1. Overview

In this article we’re going to go over the basics of XPath with the support in the standard Java JDK.

We are going to use a simple XML document, process it and see how to go over the document to extract the information we need from it.

XPath is a standard syntax recommended by the W3C, it is a set of expressions to navigate XML documents.
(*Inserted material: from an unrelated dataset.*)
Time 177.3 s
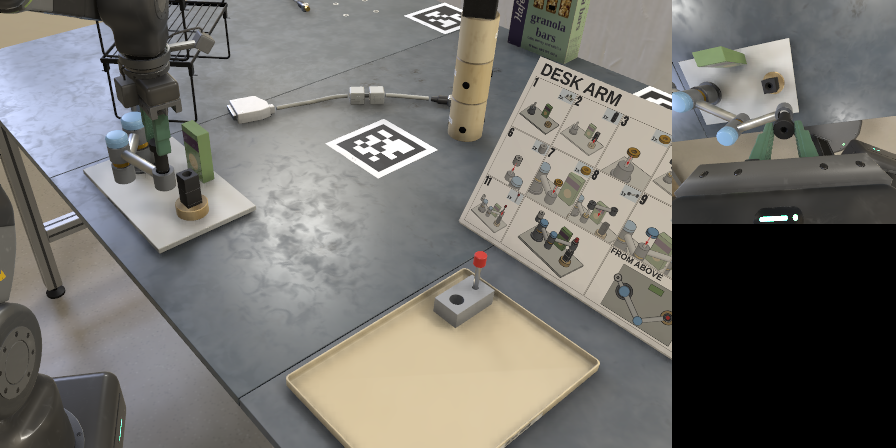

You can find a full XPath reference here.

2. A Simple XPath Parser

import javax.xml.namespace.NamespaceContext;
import javax.xml.parsers.DocumentBuilder;
import javax.xml.parsers.DocumentBuilderFactory;
import javax.xml.parsers.ParserConfigurationException;
import javax.xml.xpath.XPath;
import javax.xml.xpath.XPathConstants;
import javax.xml.xpath.XPathExpressionException;
import javax.xml.xpath.XPathFactory;

import org.w3c.dom.Document;

public class DefaultParser {
    
    private File file;

    public DefaultParser(File file) {
        this.file = file;
    }
}

Now lets take a closer look to the elements you will find in the DefaultParser:

FileInputStream fileIS = new FileInputStream(this.getFile());
DocumentBuilderFactory builderFactory = DocumentBuilderFactory.newInstance();
DocumentBuilder builder = builderFactory.newDocumentBuilder();
Document xmlDocument = builder.parse(fileIS);
XPath xPath = XPathFactory.newInstance().newXPath();
String expression = "/Tutorials/Tutorial";
NodeList nodeList = (NodeList) xPath.compile(expression).evaluate(xmlDocument, XPathConstants.NODESET);

Let’s break that down:

DocumentBuilderFactory builderFactory = DocumentBuilderFactory.newInstance();

We will use this object to produce a DOM object tree from our xml document:

DocumentBuilder builder = builderFactory.newDocumentBuilder();

Having an instance of this class, we can parse XML documents from many different input sources like InputStream, File, URL and SAX:

Document xmlDocument = builder.parse(fileIS);

A Document (org.w3c.dom.Document) represents the entire XML document, is the root of the document tree, provides our first access to data:

XPath xPath = XPathFactory.newInstance().newXPath();

From the XPath object we’ll access the expressions and execute them over our document to extract what we need from it:

xPath.compile(expression).evaluate(xmlDocument, XPathConstants.NODESET);

We can compile an XPath expression passed as string and define what kind of data we are expecting to receive such a NODESET, NODE or String for example.

3. Lets Start

Now that we took a look to the base components we will use, lets start with some code using some simple XML, for testing purposes:

<?xml version="1.0"?>
<Tutorials>
    <Tutorial tutId="01" type="java">
        <title>Guava</title>
  <description>Introduction to Guava</description>
  <date>04/04/2016</date>
  <author>GuavaAuthor</author>
    </Tutorial>
    <Tutorial tutId="02" type="java">
        <title>XML</title>
  <description>Introduction to XPath</description>
  <date>04/05/2016</date>
  <author>XMLAuthor</author>
    </Tutorial>
</Tutorials>

3.1. Retrieve a Basic List of Elements

The first method is a simple use of an XPath expression to retrieve a list of nodes from the XML:

FileInputStream fileIS = new FileInputStream(this.getFile());
DocumentBuilderFactory builderFactory = DocumentBuilderFactory.newInstance();
DocumentBuilder builder = builderFactory.newDocumentBuilder();
Document xmlDocument = builder.parse(fileIS);
XPath xPath = XPathFactory.newInstance().newXPath();
String expression = "/Tutorials/Tutorial";
NodeList nodeList = (NodeList) xPath.compile(expression).evaluate(xmlDocument, XPathConstants.NODESET);

We can retrieve the tutorial list contained in the root node by using the expression above, or by using the expression “*//Tutorial*” but this one will retrieve all nodes in the document from the current node no matter where they are located in the document, this means at whatever level of the tree starting from the current node.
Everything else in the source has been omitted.